Милена.
Солнце палит нещадно. Кажется,
словно через черный кружевной платок на мою голову стекает
раскаленная лава. Шея под черной тканью сопрела и жутко
чешется.
- Ангел смерти забрал его, -
монотонно бубнит батюшка. - Бодрствующего в самых благих
помышлениях...
Тяжко вздохнув, бабушка, утирает
слезы черным платочком, и я в знак поддержки сжимаю ее худенькое
плечо своей ладонью. Специально для нее и ее старенькой сестры у
гроба поставили скамейку. Я стою позади них, то и дело подавая
нюхательную соль или воду.
- Он был человеком большого сердца и
чистой души. - нещадно льстит покойному священник. - Отцом всем нам
и любимым сыном и братом... Нес мир и добро в наш мир...
Опускаю взгляд, чтобы не видеть
ироничные усмешки на лицах присутствующих. Зря я не надела траурную
вуаль как мама. Мои щеки горят от постоянного к себе внимания.
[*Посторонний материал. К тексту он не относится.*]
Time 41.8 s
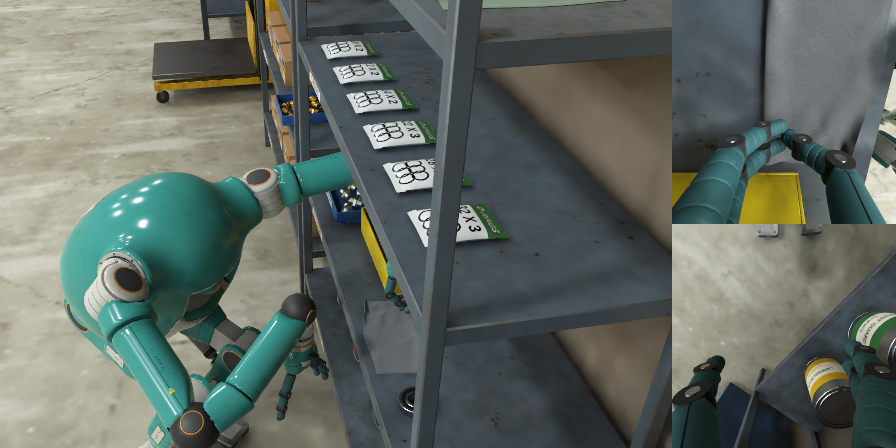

Перекрещиваю себя, как батюшка и все
остальные, и устремляю взгляд к покойному отчиму. Горло тут же
опоясывает спазм, но я держу себя в руках. Просто не хочу давать
повода для новых сплетен. О нашей семье и так очень любят
посудачить.
Официальная версия смерти моего
отчима Берга Льва - инфаркт. Почти правда, если не брать во
внимание то, что он случился после продолжительного запоя. Сердце
не выдержало.
- Упокой, Господи, душу раба
твоего... - читает нараспев священник. - И даруй ей царствие
небесное...
Чувствую, как бабушка тянет за рукав
моего платья.
- Он пришел? - спрашивает, подняв ко
мне лицо.
В выцветших глазах столько надежды,
что мое сердце сжимается от жалости.
Стараясь действовать незаметно,
осматриваю присутствующих еще раз и, не найдя того, о ком она
спрашивает, отрицательно качаю головой.
- Мерзавец! - всхлипнув, цедит
сквозь зубы.
Его ждем не только мы. На это
представление съехалось больше двух сотен человек, а гвоздь
программы все никак не появляется. Какое, должно быть, они
испытывают разочарование!
- Ничего святого. - доносится сзади
чей-то голос. - В голове не укладывается, как такое возможно.
- А я не удивлена. - вторят ему. -
Он сын своего отца. Тому тоже было плевать на нормы морали.
Громко прочистив горло, даю понять,
что я все слышу. Похороны - не самое удачное время сплетничать.
Разговоры тот час прекращаются, но в
чем-то с кумушками я согласна. Как можно проигнорировать похороны
собственного отца?! Как?!
- ...и прости им все прегрешения
вольная и невольная и даруй им царствие небесное... - читает отец
Иннокентий на одной ноте.
- У меня голова кружится. - жалуется
мама, опираясь на мое плечо.
- Присядь. - предлагаю шепотом.
- Я не сяду рядом с этом
мигерой.
- Ма-ам... - выстанываю беззвучно. -
Пожалуйста...
Ловлю как минимум три пары
любопытных глаз на нас с ней и тут же потупляю взгляд.
Вчера вечером все местные паблики
перстрели заголовками: «Признает ли миллиардер своего
незаконнорожденного сына после смерти или оставит состояние
приемной дочери?!»
Желающие узнать сплетни первыми
сегодня все пришли сюда. Поглядывая на нас, шепчутся в ожидании
сенсации.
- Пришел? - снова спрашивает
бабушка.
Я качаю отрицательно головой и вдруг
чувствую, как обстановка вокруг начинает меняться. По толпе словно
рябь проходит, она приходит в движение, а шепотки постепенно
превращаются в гул, заглушающий негромкий голос
священнослужителя.
- Пришел!.. - выдыхает тихо мама, но
обернуться не осмеливается.
Я поворачиваю голову с сторону
дороги и вижу у обочины алого цвета кабриолет с откинутой крышей.
Ловко выпрыгнув из машины, Илья, сын моего покойного отчима,
забирает с заднего сидения черный венок и уверенной походкой
направляется в нашу сторону.
От жары и духоты или от стыда, что я
испытываю за него, меня с ног до головы обдает жаром.